LLMs are machine learning models trained on large textual data for NLP applications. They are based on the Transformer architecture and use attention mechanisms for NLP tasks such as question-and-answer, machine translation, sentiment analysis, etc.
The question arises: can the efficiency of these large models be increased while at the same time reducing the computational cost and training time?
Several approaches, such as progressive neural networks, network morphism, internal layer model parallelism, knowledge inheritance, etc., have been developed to reduce the computational cost of training neural networks. The novel LiGO (linear growth operator) approach we discuss sets a new benchmark. This halves the computational cost of training LLMs.
Before discussing these techniques, it is necessary to examine the factors contributing to the high cost of producing LLMs.
The cost of building large language models
The three main costs of developing LLMs are as follows:
1. Computing resources
Building LLMs requires massive computing resources to train large datasets. They have to process billions of parameters and learn complex patterns from massive text data.
Investment in specialized hardware such as graphics processing units (GPUs) and tensor processing units (TPUs) is required to build and train LLMs to achieve state-of-the-art performance.
For example, GPT-3 was trained on a supercomputer with 10,000 enterprise-class GPUs (H100 and A100) and 285,000 CPU cores.
2. Energy consumption
The intensive computing resources required to build LLMs result in significant power consumption. For example, GPT-3 took 14.8 days to prepare 175 billion parameters using 10,000 V100 GPUs, which equates to 3.55 million GPU hours. Such high levels of energy consumption also have significant environmental impacts.
3. Data storage and management
LLMs learn on large data sets. For example, GPT-3 was trained on a huge corpus of text data, including Common Crawl, WebText2, Books1, Books2, and Wikipedia, among other sources. A significant infrastructure investment is required to collect, curate and store these datasets.
Also, cloud storage is required for data storage, and human expertise for data preprocessing and version control. What’s more, ensuring your data strategy is compliant with regulations like GDPR also adds value.
The LiGO technique: Cut the cost of building large language models in half
LiGO (Linear Growth Operator) is a new technique developed by MIT researchers to reduce the computational cost of training LLMs by 50%. The method involves initializing the weights of larger models from smaller pre-trained models, which ensures efficient scaling of neural networks.
Yoon Kim, senior author of the paper, says:
“It is estimated that training models on the scale that ChatGPT is proposing could cost millions of dollars for just one training session. Can we improve the efficiency of these training methods so that we still get good models in less time and less money? We propose to do this using smaller language models that have been previously trained. “
This method retains the efficiency benefits of larger models with reduced computational cost and training time compared to training a large model from scratch.
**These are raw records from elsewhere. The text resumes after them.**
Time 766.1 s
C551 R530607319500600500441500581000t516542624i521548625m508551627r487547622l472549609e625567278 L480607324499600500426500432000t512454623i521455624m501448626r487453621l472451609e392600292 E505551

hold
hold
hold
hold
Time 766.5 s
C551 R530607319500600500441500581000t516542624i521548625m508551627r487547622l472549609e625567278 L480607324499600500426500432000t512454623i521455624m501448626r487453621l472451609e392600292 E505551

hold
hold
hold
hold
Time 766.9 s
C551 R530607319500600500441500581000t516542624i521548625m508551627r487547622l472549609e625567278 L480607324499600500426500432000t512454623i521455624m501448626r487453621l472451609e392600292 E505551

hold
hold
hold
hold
LiGO uses a linear data growth operator that combines depth and breadth operators for optimal performance.
The paper used different datasets to conduct text-based experiments, including the English Wikipedia corpus for training the BERT and RoBERTa models and the C4 dataset for training GPT2.
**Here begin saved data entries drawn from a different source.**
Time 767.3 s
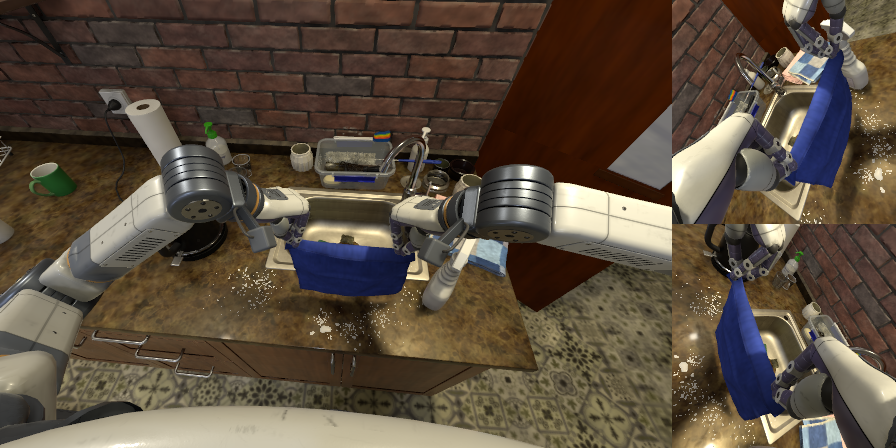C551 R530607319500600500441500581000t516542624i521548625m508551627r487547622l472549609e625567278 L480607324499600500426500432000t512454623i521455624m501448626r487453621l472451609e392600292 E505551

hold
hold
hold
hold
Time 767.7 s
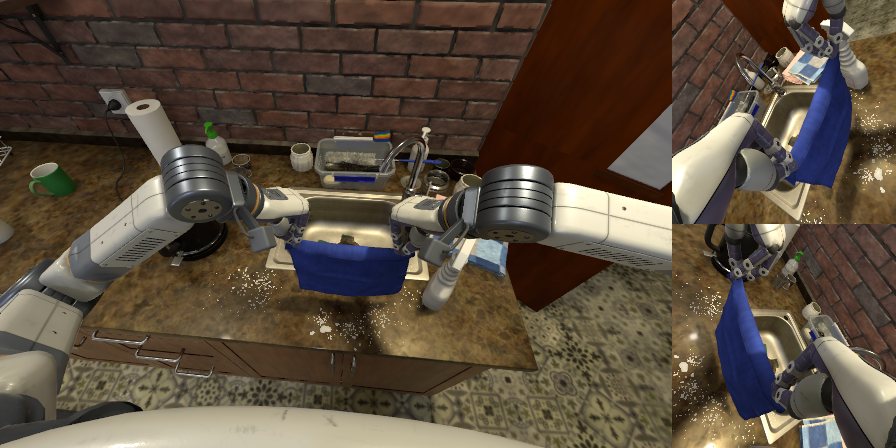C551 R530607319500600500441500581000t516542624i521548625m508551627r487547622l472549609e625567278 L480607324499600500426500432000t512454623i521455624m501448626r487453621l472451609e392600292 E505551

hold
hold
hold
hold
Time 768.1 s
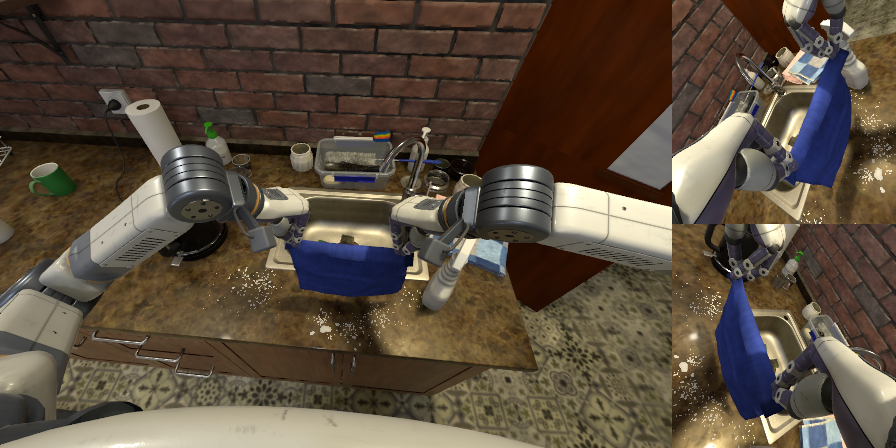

LiGO hardware experimentation included scaling BERT-Small to BERT-Base, BERT-Base to BERT-Large, RoBERTaSmall to RoBERTa-Base, GPT2-Base to GPT2-Medium, and CaiT-XS to CaiT-S.
The researchers compared their approach to several other baselines, including training from scratch, progressive training, bert2BERT, and KI.
The LiGO technique offered a 44.7% savings in FLOPs (floating point operations per second) and a 40.7% savings in wall time over training BERT-Base from scratch by reusing the BERT-Small model. The LiGO growth operator outperforms StackBERT, MSLT, bert2BERT, and KI with efficient training.
Advantages of using training optimization techniques like LiGO
LiGO is an effective neural network training method that has the following advantages:
1. Faster training
As mentioned earlier, faster training is the main advantage of the LiGO technique. It trains LLMs in half the time, increasing productivity and reducing costs.
2. Resource efficient
LiGO is resource-efficient as it reduces wall time and FLOPs, leading to a more cost-effective and environmentally friendly approach to fabricating large transformer models.
3. Generalization
The LiGO technique improved the performance of both language and vision transformers, suggesting that it is a generalizable technique that can be applied to a variety of tasks.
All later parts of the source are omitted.